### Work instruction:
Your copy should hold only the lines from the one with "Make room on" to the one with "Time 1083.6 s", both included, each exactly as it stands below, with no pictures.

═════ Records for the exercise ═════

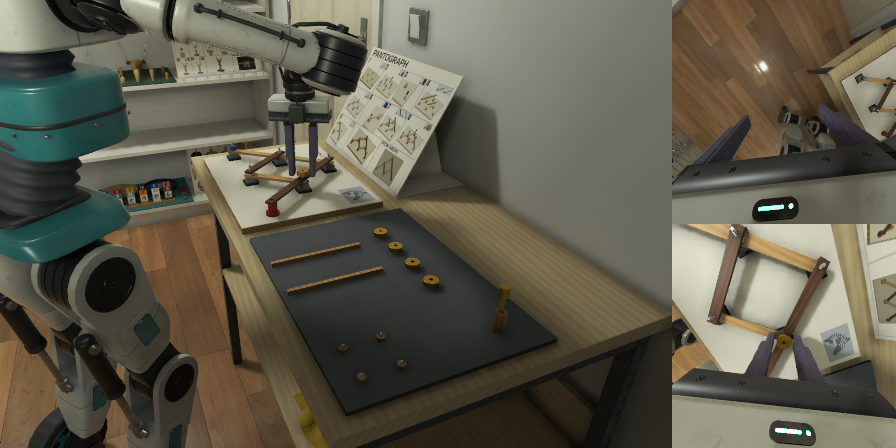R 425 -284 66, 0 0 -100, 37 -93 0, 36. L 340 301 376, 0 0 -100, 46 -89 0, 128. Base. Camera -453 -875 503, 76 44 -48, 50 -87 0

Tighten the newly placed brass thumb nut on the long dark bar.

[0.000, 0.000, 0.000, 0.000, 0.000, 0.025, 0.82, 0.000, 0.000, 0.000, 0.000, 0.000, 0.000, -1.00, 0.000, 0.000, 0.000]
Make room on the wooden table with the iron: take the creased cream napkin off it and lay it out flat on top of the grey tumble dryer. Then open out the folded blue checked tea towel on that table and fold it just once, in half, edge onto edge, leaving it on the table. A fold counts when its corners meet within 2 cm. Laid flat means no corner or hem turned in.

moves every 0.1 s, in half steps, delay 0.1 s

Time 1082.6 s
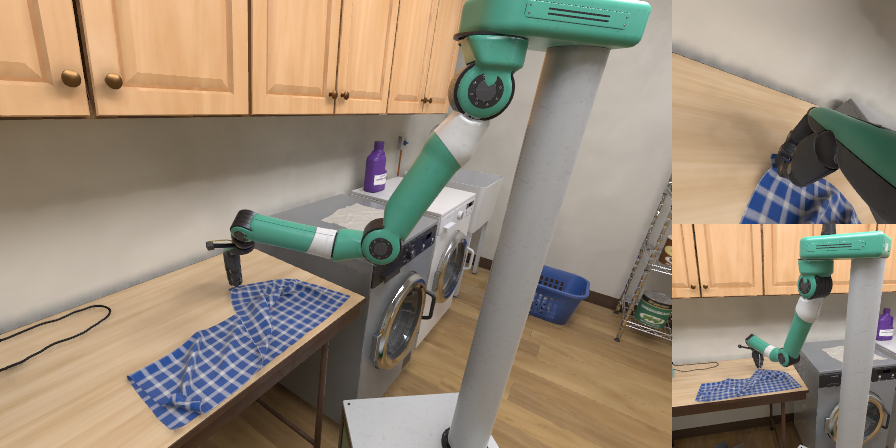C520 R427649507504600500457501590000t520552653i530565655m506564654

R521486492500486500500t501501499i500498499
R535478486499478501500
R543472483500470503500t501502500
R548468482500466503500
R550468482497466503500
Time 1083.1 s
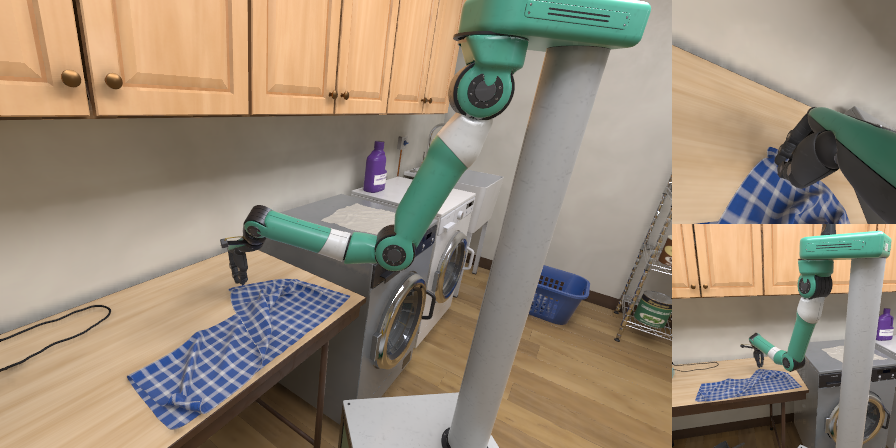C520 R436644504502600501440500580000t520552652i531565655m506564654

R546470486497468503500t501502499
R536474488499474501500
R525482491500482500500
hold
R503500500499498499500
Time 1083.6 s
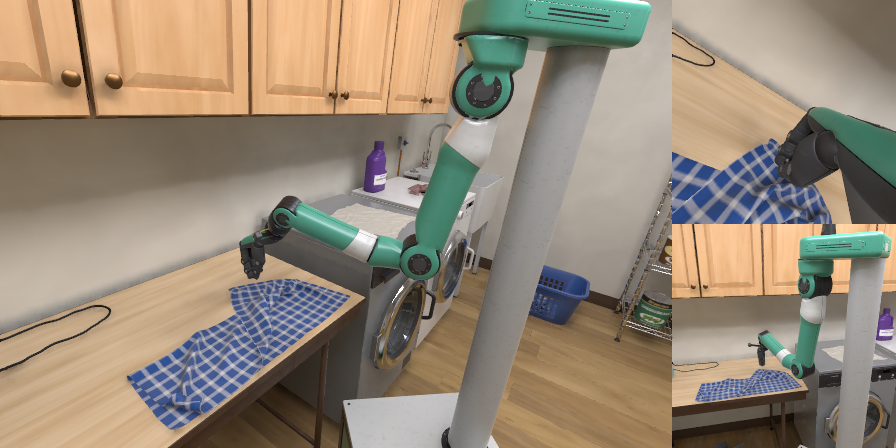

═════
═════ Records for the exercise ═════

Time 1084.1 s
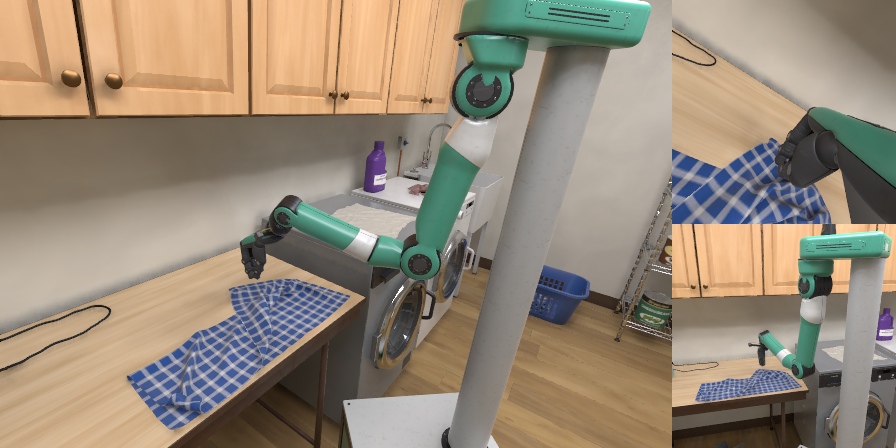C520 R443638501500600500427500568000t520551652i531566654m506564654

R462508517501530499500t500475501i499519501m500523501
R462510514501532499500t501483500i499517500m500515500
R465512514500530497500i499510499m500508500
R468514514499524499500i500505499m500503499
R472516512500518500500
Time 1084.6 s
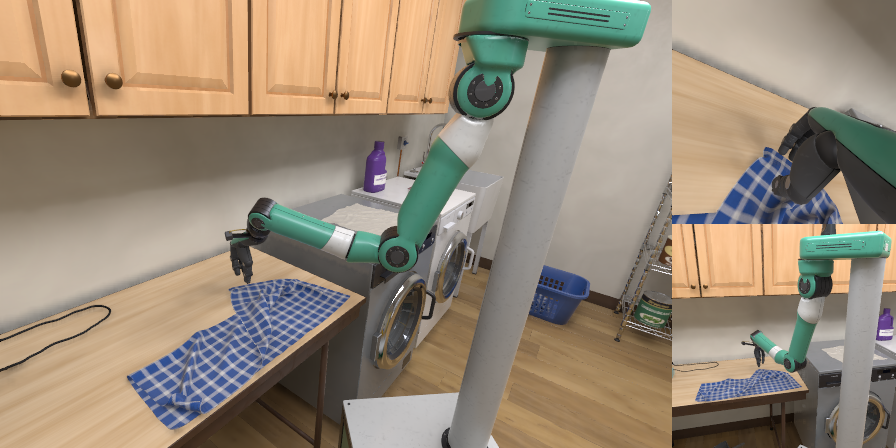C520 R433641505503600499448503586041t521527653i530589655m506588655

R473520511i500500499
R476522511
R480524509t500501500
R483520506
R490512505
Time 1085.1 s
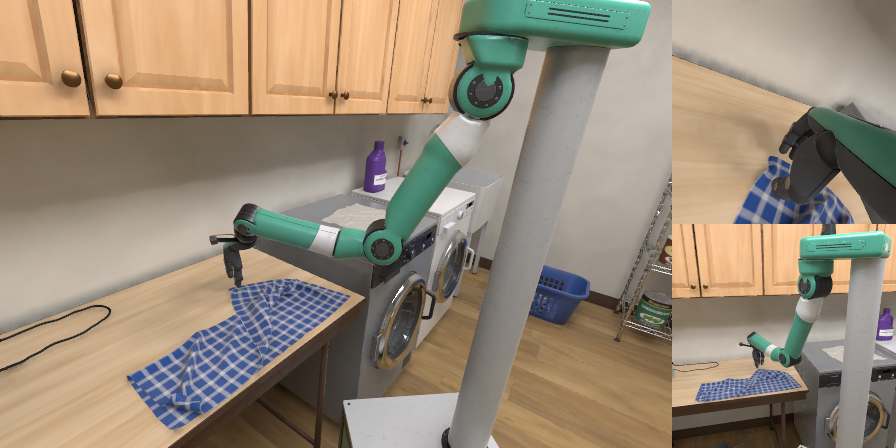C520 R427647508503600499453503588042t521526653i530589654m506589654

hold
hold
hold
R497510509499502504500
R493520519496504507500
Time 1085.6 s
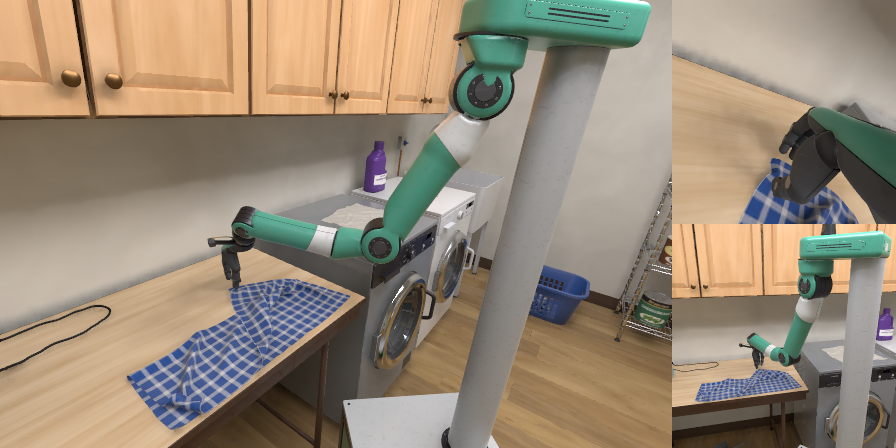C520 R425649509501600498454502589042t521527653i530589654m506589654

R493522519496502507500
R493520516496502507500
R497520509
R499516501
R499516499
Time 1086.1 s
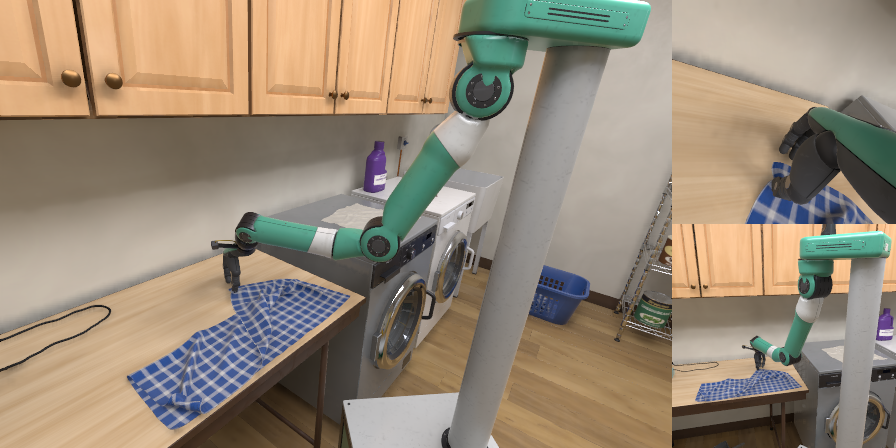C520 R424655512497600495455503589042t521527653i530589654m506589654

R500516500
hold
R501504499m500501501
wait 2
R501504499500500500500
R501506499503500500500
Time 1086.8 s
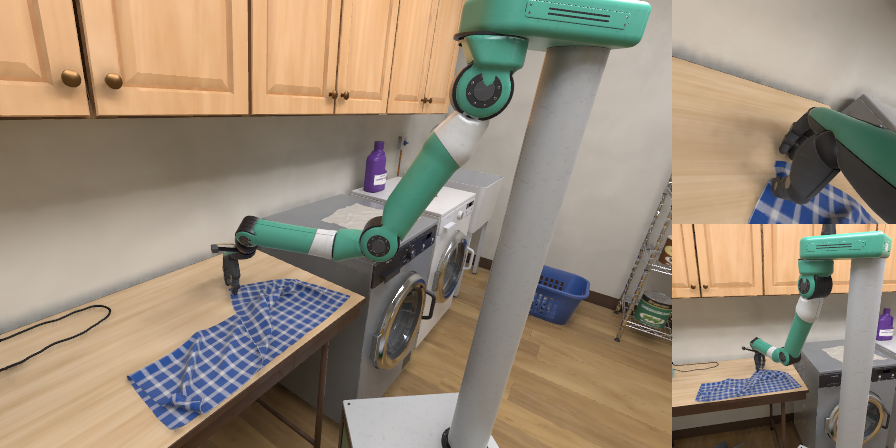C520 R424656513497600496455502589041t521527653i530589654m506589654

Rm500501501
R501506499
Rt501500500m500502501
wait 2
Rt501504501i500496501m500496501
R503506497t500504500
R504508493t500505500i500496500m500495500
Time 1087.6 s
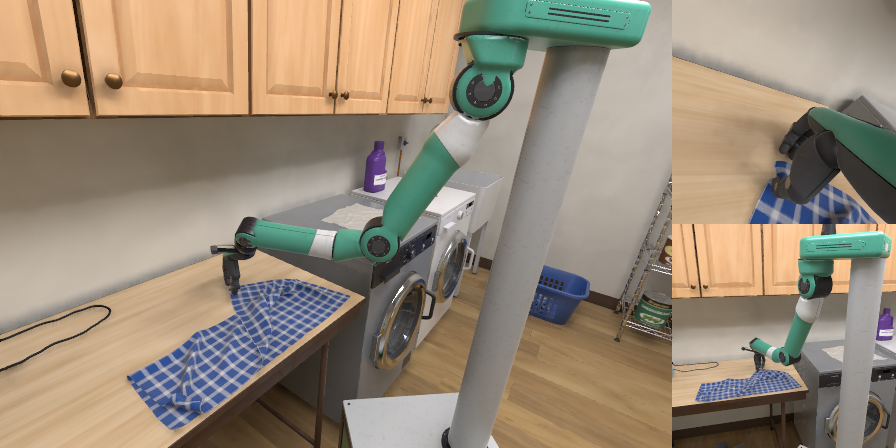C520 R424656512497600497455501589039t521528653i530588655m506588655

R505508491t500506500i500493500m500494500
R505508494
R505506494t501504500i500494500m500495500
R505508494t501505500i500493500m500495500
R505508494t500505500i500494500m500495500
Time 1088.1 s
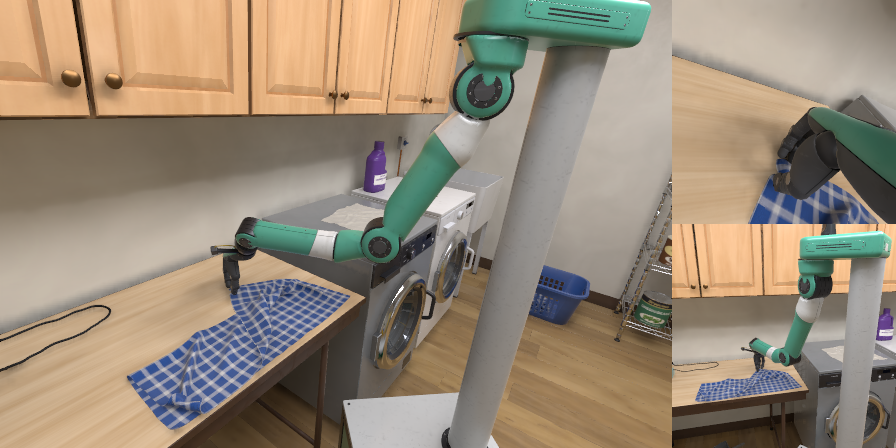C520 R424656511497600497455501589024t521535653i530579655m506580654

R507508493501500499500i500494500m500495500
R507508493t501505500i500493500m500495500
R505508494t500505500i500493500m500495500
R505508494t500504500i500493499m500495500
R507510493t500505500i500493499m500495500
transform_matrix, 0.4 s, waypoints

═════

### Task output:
Make room on the wooden table with the iron: take the creased cream napkin off it and lay it out flat on top of the grey tumble dryer. Then open out the folded blue checked tea towel on that table and fold it just once, in half, edge onto edge, leaving it on the table. A fold counts when its corners meet within 2 cm. Laid flat means no corner or hem turned in.

moves every 0.1 s, in half steps, delay 0.1 s

Time 1082.6 s
C520 R427649507504600500457501590000t520552653i530565655m506564654

R521486492500486500500t501501499i500498499
R535478486499478501500
R543472483500470503500t501502500
R548468482500466503500
R550468482497466503500
Time 1083.1 s
C520 R436644504502600501440500580000t520552652i531565655m506564654

R546470486497468503500t501502499
R536474488499474501500
R525482491500482500500
hold
R503500500499498499500
Time 1083.6 s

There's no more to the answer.